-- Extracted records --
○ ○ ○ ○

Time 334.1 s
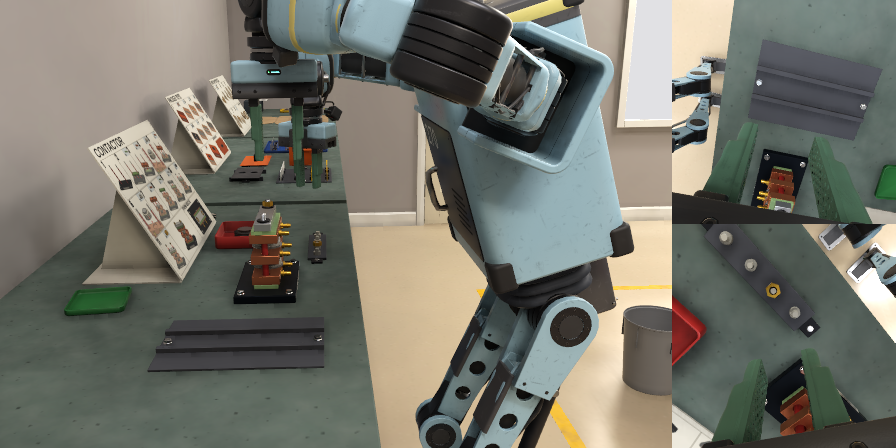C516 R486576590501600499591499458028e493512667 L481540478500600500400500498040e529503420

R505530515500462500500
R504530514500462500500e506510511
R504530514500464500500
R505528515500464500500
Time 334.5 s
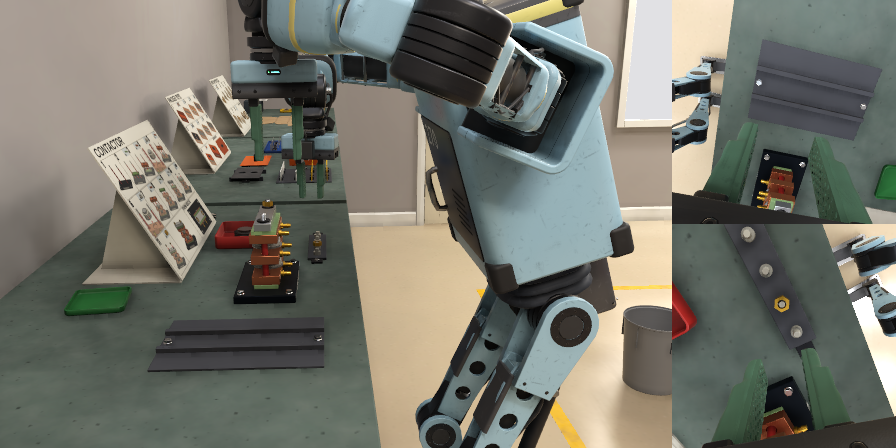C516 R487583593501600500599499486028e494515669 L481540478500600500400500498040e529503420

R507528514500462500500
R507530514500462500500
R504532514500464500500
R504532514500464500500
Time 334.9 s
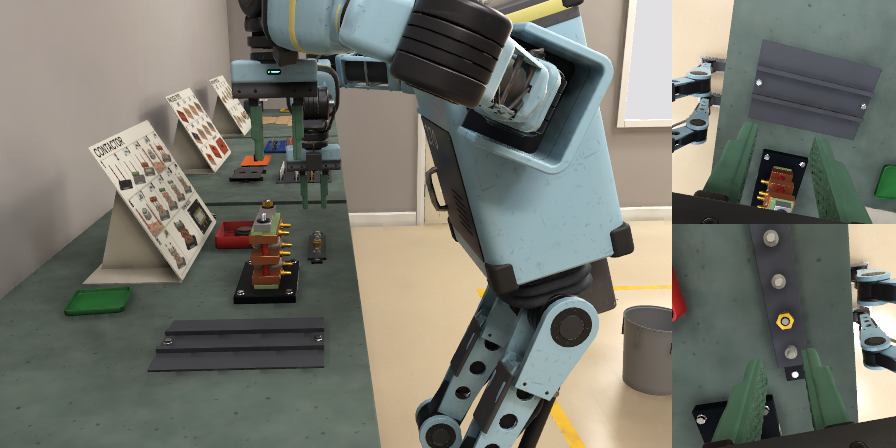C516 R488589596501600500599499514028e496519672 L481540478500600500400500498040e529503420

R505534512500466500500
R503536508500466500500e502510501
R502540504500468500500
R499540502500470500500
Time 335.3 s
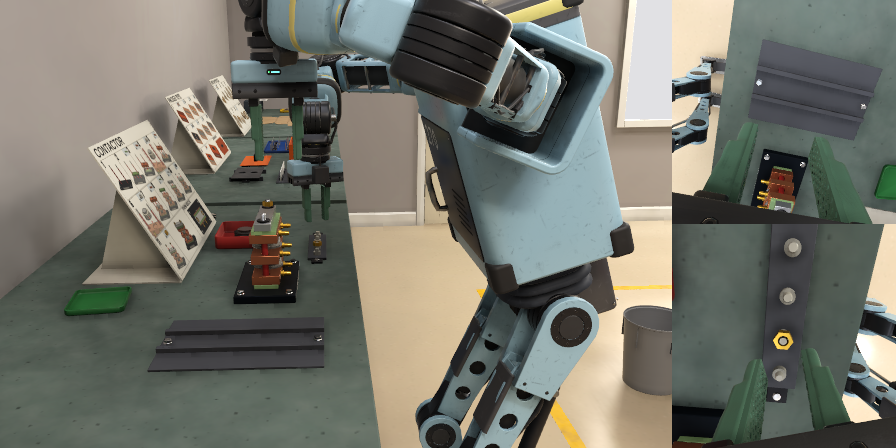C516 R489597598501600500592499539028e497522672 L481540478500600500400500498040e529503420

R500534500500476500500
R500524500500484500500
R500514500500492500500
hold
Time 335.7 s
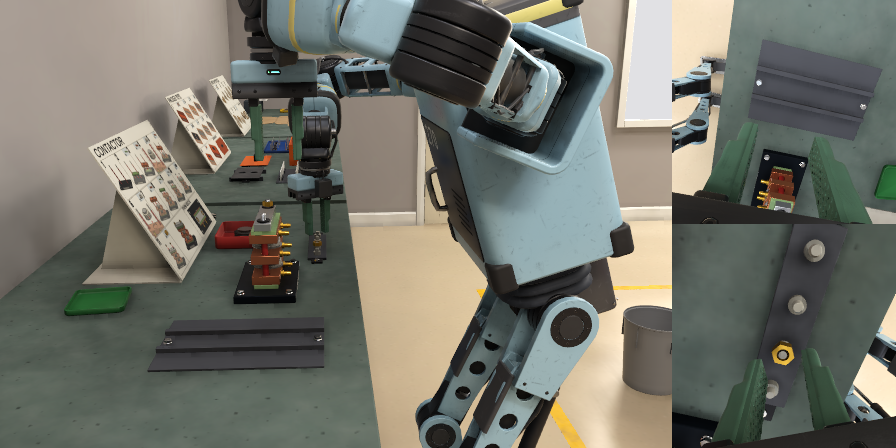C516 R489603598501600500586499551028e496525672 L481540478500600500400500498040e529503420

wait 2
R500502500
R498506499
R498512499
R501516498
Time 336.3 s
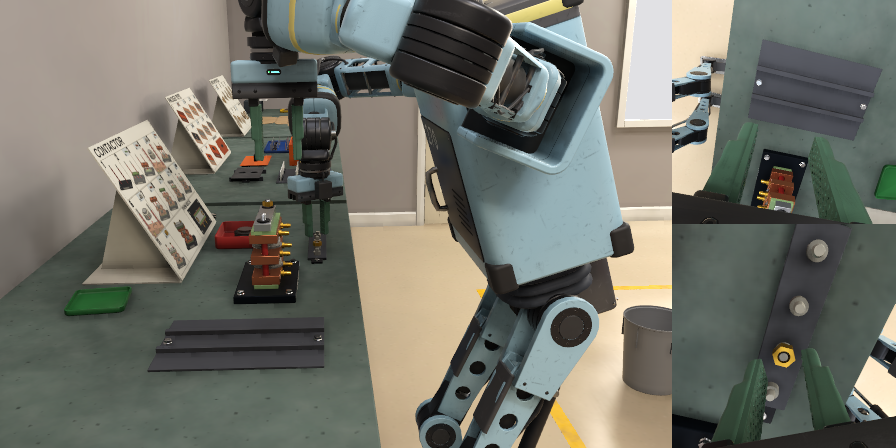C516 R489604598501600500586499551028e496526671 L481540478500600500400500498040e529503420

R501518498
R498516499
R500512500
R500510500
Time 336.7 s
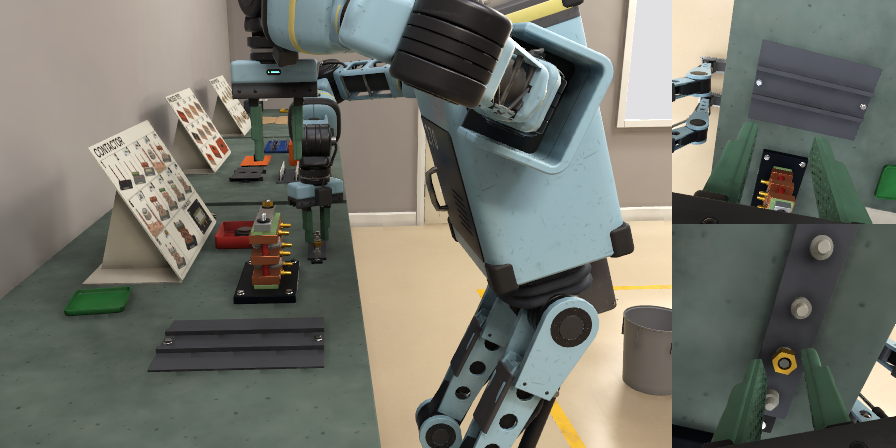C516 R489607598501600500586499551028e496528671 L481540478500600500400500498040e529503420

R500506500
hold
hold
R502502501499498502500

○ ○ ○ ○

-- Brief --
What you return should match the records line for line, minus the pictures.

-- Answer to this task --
Time 334.1 s
C516 R486576590501600499591499458028e493512667 L481540478500600500400500498040e529503420

R505530515500462500500
R504530514500462500500e506510511
R504530514500464500500
R505528515500464500500
Time 334.5 s
C516 R487583593501600500599499486028e494515669 L481540478500600500400500498040e529503420

R507528514500462500500
R507530514500462500500
R504532514500464500500
R504532514500464500500
Time 334.9 s
C516 R488589596501600500599499514028e496519672 L481540478500600500400500498040e529503420

R505534512500466500500
R503536508500466500500e502510501
R502540504500468500500
R499540502500470500500
Time 335.3 s
C516 R489597598501600500592499539028e497522672 L481540478500600500400500498040e529503420

R500534500500476500500
R500524500500484500500
R500514500500492500500
hold
Time 335.7 s
C516 R489603598501600500586499551028e496525672 L481540478500600500400500498040e529503420

wait 2
R500502500
R498506499
R498512499
R501516498
Time 336.3 s
C516 R489604598501600500586499551028e496526671 L481540478500600500400500498040e529503420

R501518498
R498516499
R500512500
R500510500
Time 336.7 s
C516 R489607598501600500586499551028e496528671 L481540478500600500400500498040e529503420

R500506500
hold
hold
R502502501499498502500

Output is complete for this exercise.